Hokey Cokey: Here come the EU referendum campaigns
By Otto Ilveskero
A former M&S boss, Tony “Iraq” Blair, Nigella Lawson’s dad, and that bloke from Kent – yet another starting line-up to disappoint the English public on the international stage?
With all three of the major campaigns – Britain Stronger in Europe, Vote Leave, and Leave.EU (formerly The Know) – to a yes-no question now under way, one might mistakenly think that at least someone knows when the EU referendum is going to be held. However, that date still lies somewhere between 223 and 801 days from now, as the only thing certain is that it must be held before the end of 2017.

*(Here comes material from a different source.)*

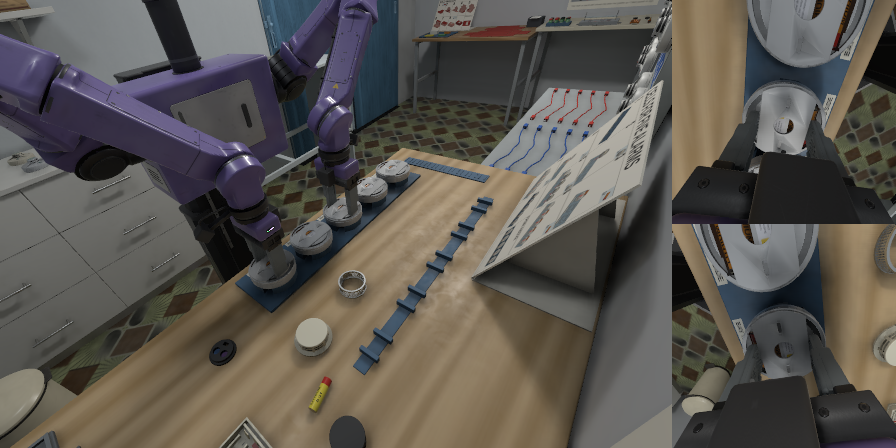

Nonetheless, this is the beginning of a long and winding struggle of scaremongering and misinterpreted information that will climax in one of the most important decisions the British public has ever been granted to make. So let’s get ready to fumble.
Britain Stronger in Europe (BSE) has the unpleasant part of convincing the British public that being pro-EU is something more than a brain infection, which won’t be easy when the main In campaign shares its acronym with mad cow disease (a.k.a. bovine spongiform encephalopathy).
The supermarket project led by Stuart Rose and funded by David Sainsbury has so far attracted big names such as former Business Secretary Peter Mandelson, Lord Sugar’s Apprentice aide and West Ham United vice-chair Karren Brady as well as all three of the living former prime ministers on its side. June Sarpong is also involved to attract the “younger vote”, because what kind of a teenager doesn’t like Loose Women and Jesse Ventura? Now the Europhile side can only hope these names connect better with the wider audience than Creutzfeldt and Jakob.
The cross-party In campaign appeared less organised in its launch than the Out campaigns, and its leading figure Stuart Rose does not seem to fit the shoes of a charismatic individual required for a campaign of this scale. Also, Britain Stronger in Europe will have to be able to challenge the emotive language surrounding the topic of EU-linked immigration in the midst of a refugee crisis. They will have to convince people that reforming the EU is possible from the inside in the face of a collective rage-quit.
— The Economist (@TheEconomist)
On the opposing side, the collective aim of the two Out campaigns is probably best characterised by a King Louie line from Disney’s Jungle Book: “I’ve reached the top and had to stop and that’s what bothering me.” The EU stands in the way of their possibility to govern however they want.
The elective dictatorship that is British democracy (not my words, but Lord Hailsham’s) gives the government of the day the power to rule with limited opposition or checks and balances, as we have recently seen from the actions of the Conservative government surrounding the tax credit cuts debate and the party’s election pledges. For those aiming for power and wishing to govern only according to their ideology, the European Union must seem threatening with its overriding laws and regulations, and in this equation it should not come as a surprise that the Prime Minister did visit Brussels in the summer to negotiate opt-outs from a number of EU’s social protection laws.
A popular argument for leaving has been the perceived democratic deficit of the EU and the unelected European Commission, which is something I agree could be reformed, but, correct me if I’m wrong, I’ve understood that there is an unelected body to the Westminster system as well that many of the same people don’t moan about.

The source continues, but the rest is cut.